In "Reflecting On One Very, Very Strange Year At Uber," engineer Susan J. Fowler recounted a series of incidences of sexual harassment by co-workers she said were dismissed by human resources and common among a "dwindling" number of female colleagues at the company. Above, a the Uber app logo was photographed on a mobile telephone, as it was held up for a posed image in central London, Oct. 28, 2016. Reuters

A former Uber Technologies engineer’s blog post on sexual harassment within the ride-sharing company went viral Sunday, describing the engineering organization within the company as having “dwindling numbers of women” as a result of a culture of sexism and derogatory behavior toward women. But much of Uber’s sexual harassment and assault issues have, at least publicly, been tied to its driving service, rather than to its corporate culture.

Uber does not make the numbers public, and recent reports peg the incidences at anywhere between 170 and several thousand over a span of two and a half years. The company did not respond to requests for data on the matter from International Business Times by press time.

Using a screenshot from a service representative with the San Francisco-based company, BuzzFeed found in March that a search query for “sexual assault” within Uber’s customer support ticketing system yielded 6,160 results, or 6,160 cases, for the period between December 2012 and August 2015. Plugging in the search term “rape” resulted in 5,827 tickets, while “assault” revealed 3,524 and “sexually assaulted” yielded 382. In the same report, BuzzFeed obtained data from the company indicating that it had received “fewer than” 170 sexual assault claims and five claims of rape over the same time span.

In a response to the BuzzFeed article, Uber’s heads of communications, safety and global support attributed the thousands of results to misspellings of the word “rate,” words and names that contain the word “rape” and discussions of the issue by passengers who were not personally facing assault.

A January 2015 report by the libertarian Cato Institute found ride-sharing services provided by Uber and its main competitor, Lyft Inc., to be about as safe as taking a cab, which, for drivers, was not exactly reassuring.
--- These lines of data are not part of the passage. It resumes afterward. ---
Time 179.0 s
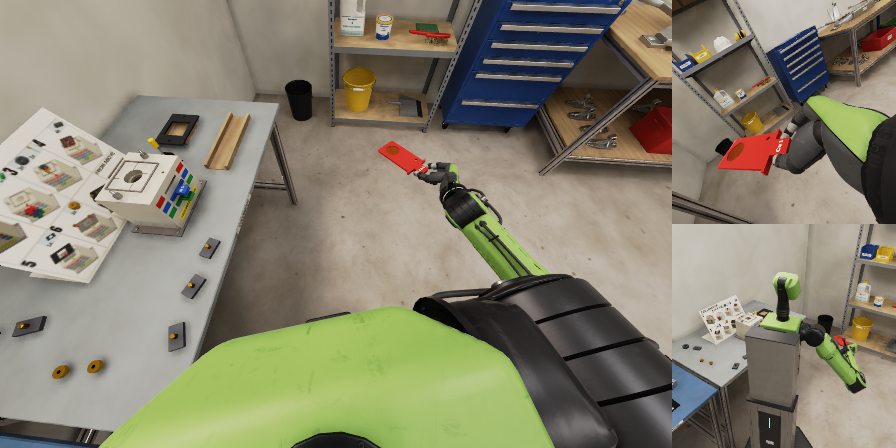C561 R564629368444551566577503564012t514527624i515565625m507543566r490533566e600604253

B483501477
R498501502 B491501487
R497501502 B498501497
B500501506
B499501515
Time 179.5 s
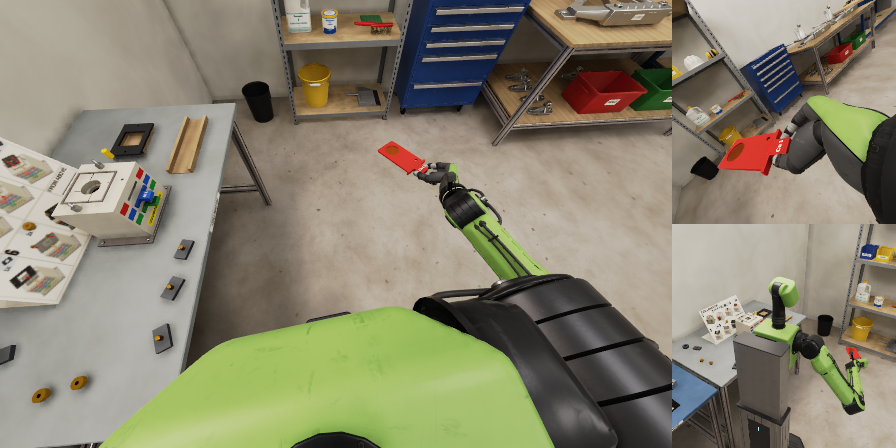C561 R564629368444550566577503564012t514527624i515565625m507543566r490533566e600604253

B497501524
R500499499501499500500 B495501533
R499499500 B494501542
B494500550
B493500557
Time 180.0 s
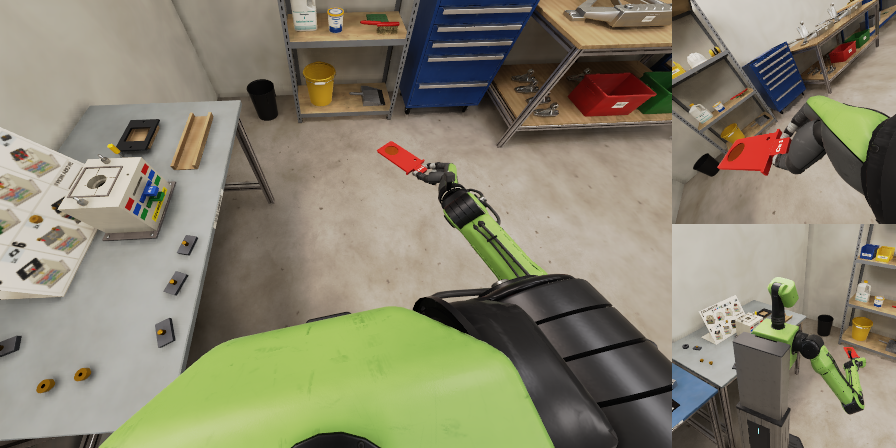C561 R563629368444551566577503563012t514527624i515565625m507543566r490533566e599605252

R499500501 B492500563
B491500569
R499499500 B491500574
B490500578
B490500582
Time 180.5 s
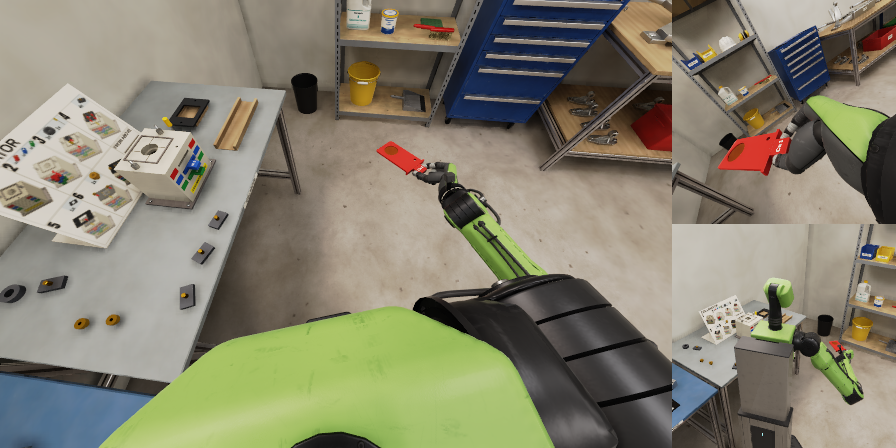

Between 1998 and 2007, the homicide rate for taxi drivers stood as between nine and 19 per 100,000 workers — or, in other words, between 21 and 33 times the national average for all workers, according to the Bureau of Labor Statistics.

The website WhosDrivingYou.org, created by the Taxicab, Limousine & Paratransit Association, a trade group, has tallied dozens of incidents of sexual assaults, deaths and kidnappings involving ride-sharing services as they’ve been reported in the media, with a timeline stretching back to July 2014.

In November, Uber settled a lawsuit, filed by two women who alleged they had been sexually assaulted by drivers, for an undisclosed amount. The drivers were contractors, not employees, freeing the company of responsibility.

The settlement came about a year and a half after Uber launched a new system allowing passengers to update their loved ones with their whereabouts, along with a “safety and security team” of dozens of employees tasked with rolling out new safety measures for both passengers and drivers.